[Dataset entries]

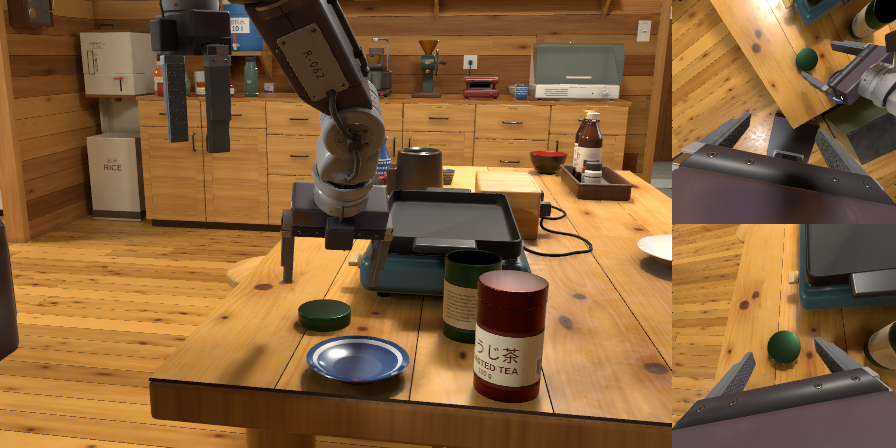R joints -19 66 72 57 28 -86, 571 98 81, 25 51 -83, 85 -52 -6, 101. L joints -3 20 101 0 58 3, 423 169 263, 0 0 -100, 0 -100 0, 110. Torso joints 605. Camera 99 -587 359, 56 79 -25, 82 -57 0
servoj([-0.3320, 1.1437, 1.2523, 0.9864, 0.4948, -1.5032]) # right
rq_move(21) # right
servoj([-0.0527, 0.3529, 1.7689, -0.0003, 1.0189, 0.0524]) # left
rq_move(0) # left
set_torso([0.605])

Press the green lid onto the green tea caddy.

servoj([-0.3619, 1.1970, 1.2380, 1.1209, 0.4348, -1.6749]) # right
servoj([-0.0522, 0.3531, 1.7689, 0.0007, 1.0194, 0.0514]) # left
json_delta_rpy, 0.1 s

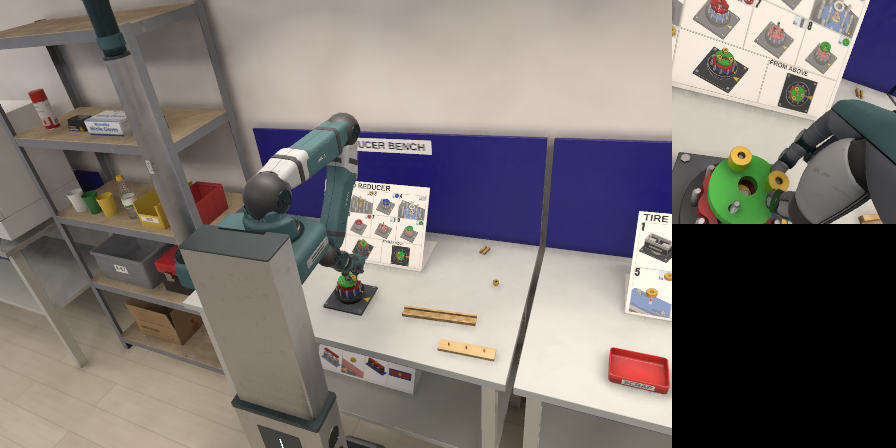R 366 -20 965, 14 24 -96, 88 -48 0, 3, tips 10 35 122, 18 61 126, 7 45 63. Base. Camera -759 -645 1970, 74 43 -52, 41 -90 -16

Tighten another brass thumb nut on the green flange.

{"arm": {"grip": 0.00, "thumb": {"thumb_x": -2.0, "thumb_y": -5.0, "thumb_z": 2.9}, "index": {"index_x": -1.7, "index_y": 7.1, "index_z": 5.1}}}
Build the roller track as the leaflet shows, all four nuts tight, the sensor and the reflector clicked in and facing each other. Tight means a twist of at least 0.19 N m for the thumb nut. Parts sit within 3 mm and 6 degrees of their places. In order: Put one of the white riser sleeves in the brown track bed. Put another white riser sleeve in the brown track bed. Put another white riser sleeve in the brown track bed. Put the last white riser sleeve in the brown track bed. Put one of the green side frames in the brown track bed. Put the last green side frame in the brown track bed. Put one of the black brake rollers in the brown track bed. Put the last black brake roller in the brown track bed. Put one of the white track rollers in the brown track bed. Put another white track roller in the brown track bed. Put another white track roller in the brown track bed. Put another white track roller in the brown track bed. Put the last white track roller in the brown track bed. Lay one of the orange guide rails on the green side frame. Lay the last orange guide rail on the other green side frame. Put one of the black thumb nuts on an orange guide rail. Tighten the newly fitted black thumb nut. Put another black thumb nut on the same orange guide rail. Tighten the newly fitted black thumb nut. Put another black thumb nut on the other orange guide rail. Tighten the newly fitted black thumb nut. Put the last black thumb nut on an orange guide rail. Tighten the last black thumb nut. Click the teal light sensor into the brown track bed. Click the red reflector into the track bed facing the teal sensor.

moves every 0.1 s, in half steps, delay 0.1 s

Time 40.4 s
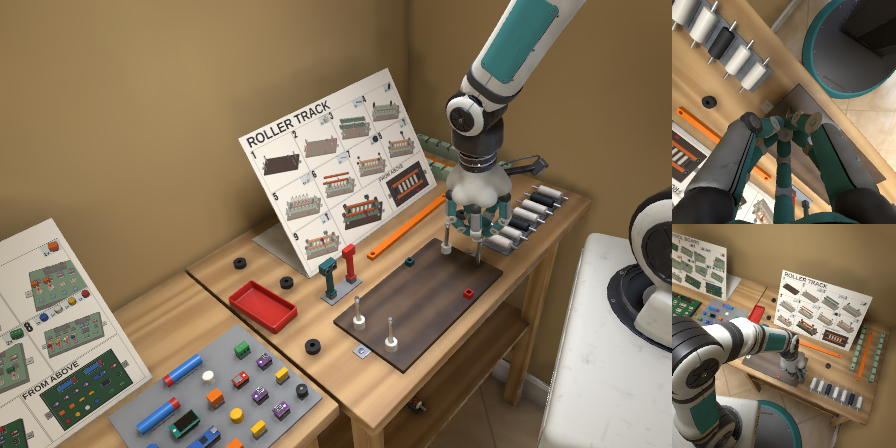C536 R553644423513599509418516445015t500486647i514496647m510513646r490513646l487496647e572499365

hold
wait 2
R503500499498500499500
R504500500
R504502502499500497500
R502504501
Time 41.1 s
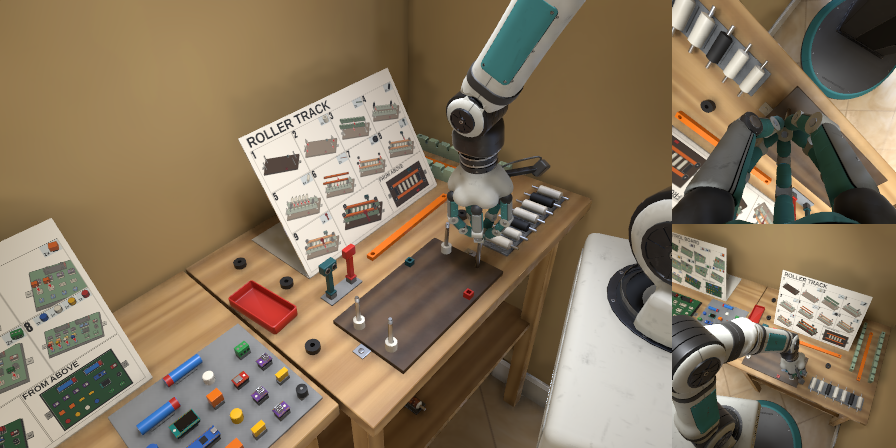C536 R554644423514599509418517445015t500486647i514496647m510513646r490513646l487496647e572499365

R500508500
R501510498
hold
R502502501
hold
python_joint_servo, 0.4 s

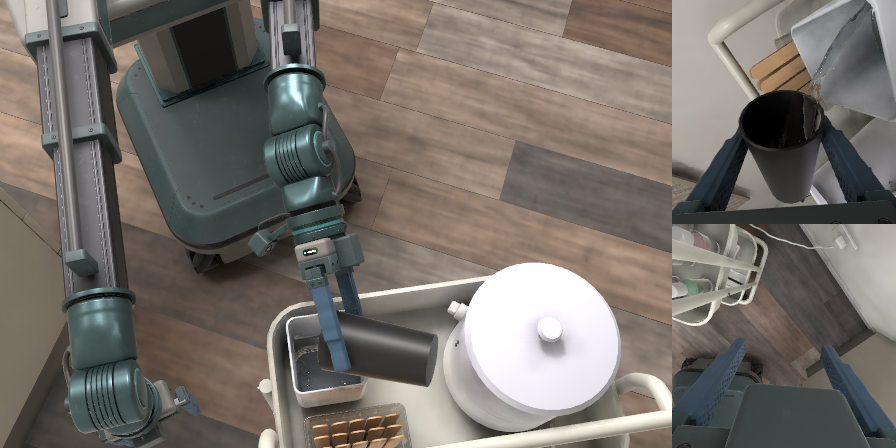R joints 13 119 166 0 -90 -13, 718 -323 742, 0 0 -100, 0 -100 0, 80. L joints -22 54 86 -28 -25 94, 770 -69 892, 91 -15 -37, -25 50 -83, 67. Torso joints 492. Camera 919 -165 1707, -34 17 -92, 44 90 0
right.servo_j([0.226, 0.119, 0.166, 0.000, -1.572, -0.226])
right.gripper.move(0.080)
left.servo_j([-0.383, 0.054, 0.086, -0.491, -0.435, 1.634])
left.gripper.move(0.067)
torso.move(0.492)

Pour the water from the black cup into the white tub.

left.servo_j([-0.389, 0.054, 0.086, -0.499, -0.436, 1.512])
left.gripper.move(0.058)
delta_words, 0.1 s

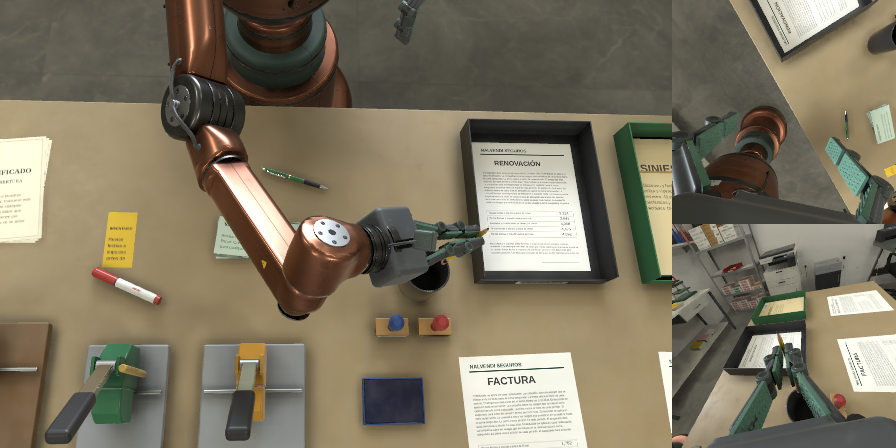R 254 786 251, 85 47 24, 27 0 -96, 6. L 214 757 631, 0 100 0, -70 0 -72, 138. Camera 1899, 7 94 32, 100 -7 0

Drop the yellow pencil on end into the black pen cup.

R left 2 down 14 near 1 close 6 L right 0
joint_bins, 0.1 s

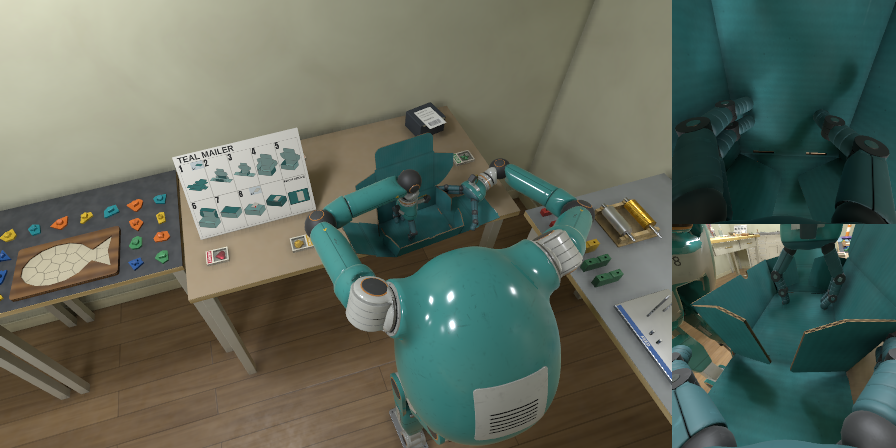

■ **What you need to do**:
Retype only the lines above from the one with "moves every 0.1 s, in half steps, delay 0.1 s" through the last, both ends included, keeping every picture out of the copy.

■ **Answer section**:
moves every 0.1 s, in half steps, delay 0.1 s

Time 40.4 s
C536 R553644423513599509418516445015t500486647i514496647m510513646r490513646l487496647e572499365

hold
wait 2
R503500499498500499500
R504500500
R504502502499500497500
R502504501
Time 41.1 s
C536 R554644423514599509418517445015t500486647i514496647m510513646r490513646l487496647e572499365

R500508500
R501510498
hold
R502502501
hold
python_joint_servo, 0.4 s

R joints 13 119 166 0 -90 -13, 718 -323 742, 0 0 -100, 0 -100 0, 80. L joints -22 54 86 -28 -25 94, 770 -69 892, 91 -15 -37, -25 50 -83, 67. Torso joints 492. Camera 919 -165 1707, -34 17 -92, 44 90 0
right.servo_j([0.226, 0.119, 0.166, 0.000, -1.572, -0.226])
right.gripper.move(0.080)
left.servo_j([-0.383, 0.054, 0.086, -0.491, -0.435, 1.634])
left.gripper.move(0.067)
torso.move(0.492)

Pour the water from the black cup into the white tub.

left.servo_j([-0.389, 0.054, 0.086, -0.499, -0.436, 1.512])
left.gripper.move(0.058)
delta_words, 0.1 s

R 254 786 251, 85 47 24, 27 0 -96, 6. L 214 757 631, 0 100 0, -70 0 -72, 138. Camera 1899, 7 94 32, 100 -7 0

Drop the yellow pencil on end into the black pen cup.

R left 2 down 14 near 1 close 6 L right 0
joint_bins, 0.1 s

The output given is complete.